The trigger for the latest round of intense debate:  In July 2007 the SEC’s [five] commissioners voted 3-2 and 3-2 for competing proposals to amend existing federal proxy access rules.  Chairman Christopher Cox (a former Republican member of Congress) sided with the two Democrats for the vote on one proposal and then joined the two Republican commissioners to vote for the other (competing) proposals.

Result:  Both proposals moved in the public comment period – and did the comments come!  At least 24,000 and perhaps as many as 34,000 comments flowed in to the Commission – probably more than on any other topic in the Commission’s 70-plus year history.

In this “Hot Topic” feature the editors will bring you news and updates, commentary and opinion, research findings, status reports, and especially news of the campaigns on all sides of the issues, including the “Competing Proposals” dustup of July – December 2007.  The issue is not settled yet.  And now we move into the 2008 proxy year with frustration on all sides.

Obviously, shareholder advocates of all types are opposing less (or no) access for shareholders to the ballot process.  And just as obvious, a range of corporate interests are lining up to reduce access or eliminate it to the extent possible.

Much is riding on the outcome of the SEC’s future decision-making (rules) for proxy access. 

 

Feature Created Summer 2007

Your suggestions and comments are welcome – where do you stand on the issues? 

Comments from Accountability-Central Users


Displaying results 1 to 2 out of 2
 

Galina Galina from Brazil

Sunday, 09-08-09 05:13

Hello. Income tax returns are the most imaginative fiction being written today. Help me! There is an urgent need for sites: window coverings jobs. I found only this - window cling coverings. The golden scribe revolution news theme by brian gardner log in. An important thing to remember when accessorizing is to leave some open space. Thank you very much :o. Galina from Brazil.

 

James McRitchie from Elk Grove, California

Monday, 17-09-07 12:11

One thing of many the SEC gets wrong in its limited access proposal is the requirement for those proposing bylaw amendments to provide extensive disclosures regarding relationships with the company. While such disclosures are important when shareholders nominate candidates to appear on the corporate proxy, they are not when shareholders are simply trying to get a rule at the company to allow such access.

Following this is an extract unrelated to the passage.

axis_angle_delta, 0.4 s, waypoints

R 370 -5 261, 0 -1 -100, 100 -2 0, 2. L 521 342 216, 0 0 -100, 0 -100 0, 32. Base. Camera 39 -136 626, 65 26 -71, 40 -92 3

Adopting such resolutions will be seen as part of good governance, just as adopting majority vote requirements for board elections is considered good governance today. We don't require proponents of majority vote resolutions to provide extensive disclosures; neither should such disclosures be required of those seeking a process for proxy access.

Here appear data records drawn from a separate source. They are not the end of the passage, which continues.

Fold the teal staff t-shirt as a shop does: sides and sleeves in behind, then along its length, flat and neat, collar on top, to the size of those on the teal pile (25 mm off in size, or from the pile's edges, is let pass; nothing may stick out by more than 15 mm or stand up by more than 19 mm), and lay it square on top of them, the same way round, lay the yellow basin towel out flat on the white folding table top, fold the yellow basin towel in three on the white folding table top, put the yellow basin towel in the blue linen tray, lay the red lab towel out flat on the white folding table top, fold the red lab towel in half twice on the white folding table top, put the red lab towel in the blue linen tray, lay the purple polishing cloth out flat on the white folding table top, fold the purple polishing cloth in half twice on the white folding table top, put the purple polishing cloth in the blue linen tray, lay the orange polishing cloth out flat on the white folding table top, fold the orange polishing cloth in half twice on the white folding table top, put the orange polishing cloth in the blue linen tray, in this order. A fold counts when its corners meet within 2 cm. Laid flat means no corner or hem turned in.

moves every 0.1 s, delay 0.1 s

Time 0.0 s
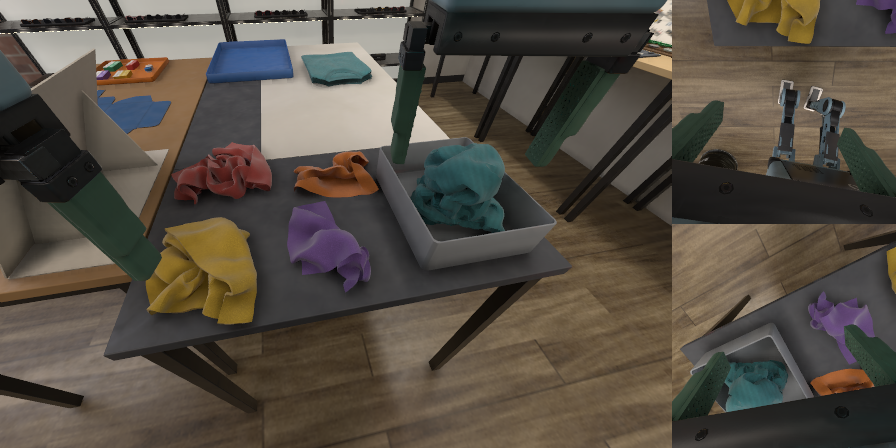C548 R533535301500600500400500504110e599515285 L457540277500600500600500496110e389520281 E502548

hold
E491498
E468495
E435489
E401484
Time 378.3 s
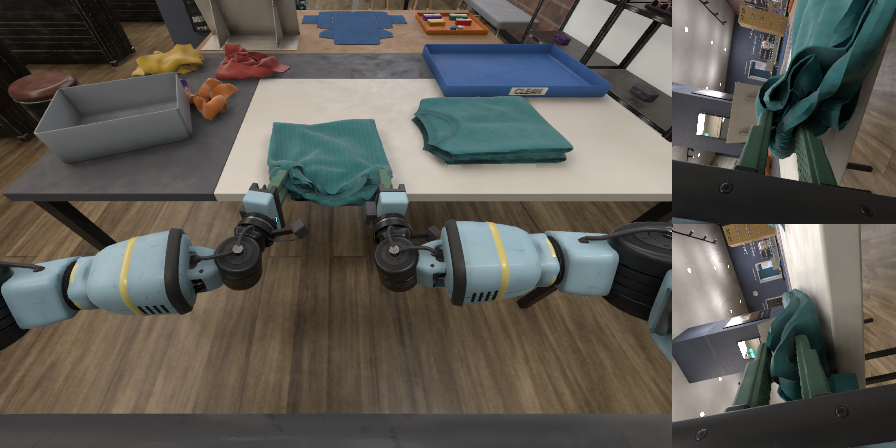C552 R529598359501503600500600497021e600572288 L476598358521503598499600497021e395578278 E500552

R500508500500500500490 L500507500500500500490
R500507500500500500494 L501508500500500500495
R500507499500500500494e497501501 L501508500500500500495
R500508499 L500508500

In most cases, when proxy access is granted, it won't be used. The mere threat that it could be used will be enough to get directors to act as if they were actually accountable to shareholders.

For example, on June 5, 2003 the Board of Directors approved the Aria Healthcare Group Inc. Policy Regarding Alternative Director Nominations by Stockholders (the "Policy"). The Policy allows one or more stockholders who own beneficially at least 5% of Aria’s common stock as of the record date of the applicable annual meeting, and who have maintained that ownership level for at least two years, to submit nominations for the Board of Directors and to require the inclusion of information concerning their nominees in Aria’s proxy materials.

What has been the Aria Healthcare experience? No shareholder nominations in 2005, 2006 or 2007. It is possible that the absence of activity can be traced to the 5% threshold for submitting nominations. However, it is also likely that the existence of the policy has encouraged directors to act more responsibly on behalf of shareholders.